There is no cure for colorblindness, but in 2010, a company called Enchroma developed a special pair of sunglasses that compensate for the eye’s inability to see certain wavelengths of light.
When someone who is colorblind puts on the glasses the effect is truly miraculous.

You may have seen one of the many videos that people have made to capture the moment when a loved one is given a pair of these special glasses and sees true color for the first time.
There’s one featuring a 66-year-old grandfather  - a big brawny guy with a bushy mustache, who at first glance seems like the type who is not easily impressed and prefers to hold his emotions in check.
As he stood outside at what appeared to be a back yard birthday party, he seemed perplexed when he was handed the wrapped package containing the glasses, and a little annoyed that his family insisted on filming him as he opened it, especially as his large fingers fumbled with the small box and the multiple layers of packaging.
(You can tell he’s been married many years, when he stopped himself and asked his wife, “Are we saving the wrapping paper?” before he tore into it.)

When he finally got the box open, he seemed pleased to receive a gift of sunglasses, yet he was still unsure as to what the fuss was all about.
Than at his family’s urging, he put the sunglasses on.
Immediately he began to pound his fists against his legs and then rubbed his hands together in an effort to contain his joy.
But he could not contain it.
He began to shake and tried in vain to hold back his tears as he swiveled his head left and right, and then slid the glasses up and down his nose, checking the view with and without, as if he could not believe what he was seeing.

Off camera, we hear his granddaughter say: – “Can you see with our eyes now, Poppy? What colors do you see?”

But her grandfather was rendered speechless as the tears began to flow – from him and his family.
When his wife urged him to look at the flowers behind him and the grass in front of him and describe what he saw, with a catch in his voice he finally he said,  “It doesn’t look like mud. It’s amazing.”

The video ends with this big brawny grandfather giddily and joyously clapping his hands together over and over again –
like a child who had opened a gift he had longed for but had never expected to receive.

I imagine Simeon reacting in much the same way when he was handed the child named Jesus.
He just may have lifted the tiny baby in the air as he did in Swanson’s painting.
Here was a man – a respected elder in the community - who had lived most of his life in a world of muted colors – a world full of oppression, and poverty, and hopelessness – and suddenly as he was handed the light of Christ I imagine the world around him burst into bright and bold hues and shades he had never seen before.
Here was the gift they had long been promised.
The one the prophet Isaiah had said a thousand years before, would come to change the world.
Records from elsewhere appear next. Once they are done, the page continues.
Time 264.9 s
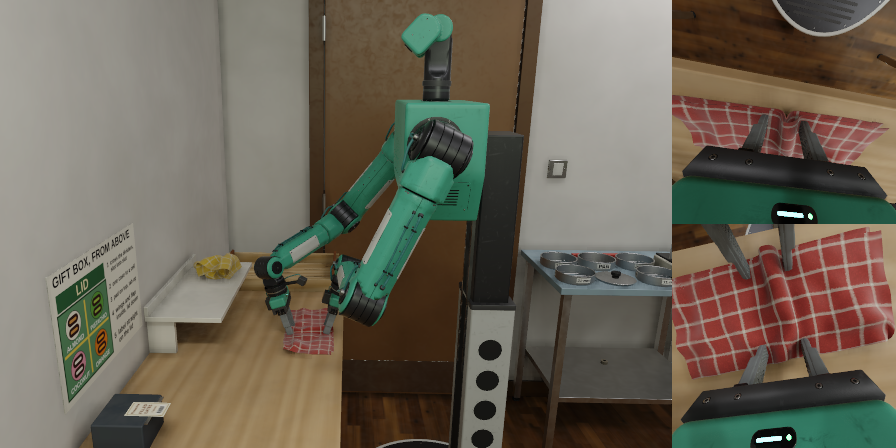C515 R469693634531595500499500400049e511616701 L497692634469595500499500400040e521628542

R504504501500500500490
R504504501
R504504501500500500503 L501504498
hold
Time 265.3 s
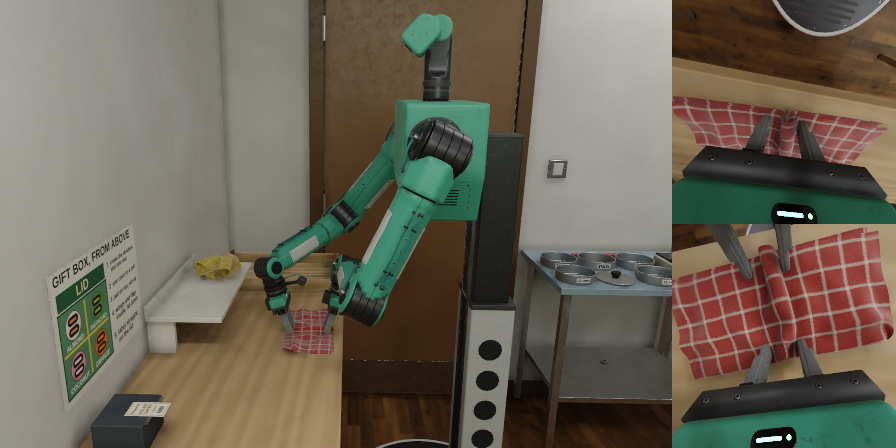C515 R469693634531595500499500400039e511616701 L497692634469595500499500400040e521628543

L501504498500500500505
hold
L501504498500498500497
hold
Anna shared Simeon’s assertion that this was the light they had been waiting for.
In her 84 years she had likely seen many a Messiah come and go.
Those who promised to shake things up and change things for the better and clear out the corruption in the system once and for all.
Every generation birthed a new ideal, a new way of seeing the world, a new savior, or saviors, who pledged to take on the establishment and supplant it with something that benefited the many rather than just the few.

There was a time when Anna and Simeon were members of that generation.
The young and idealistic - who shook their heads at those who lived in the past while they instead lived in the moment with an eye towards building a better future.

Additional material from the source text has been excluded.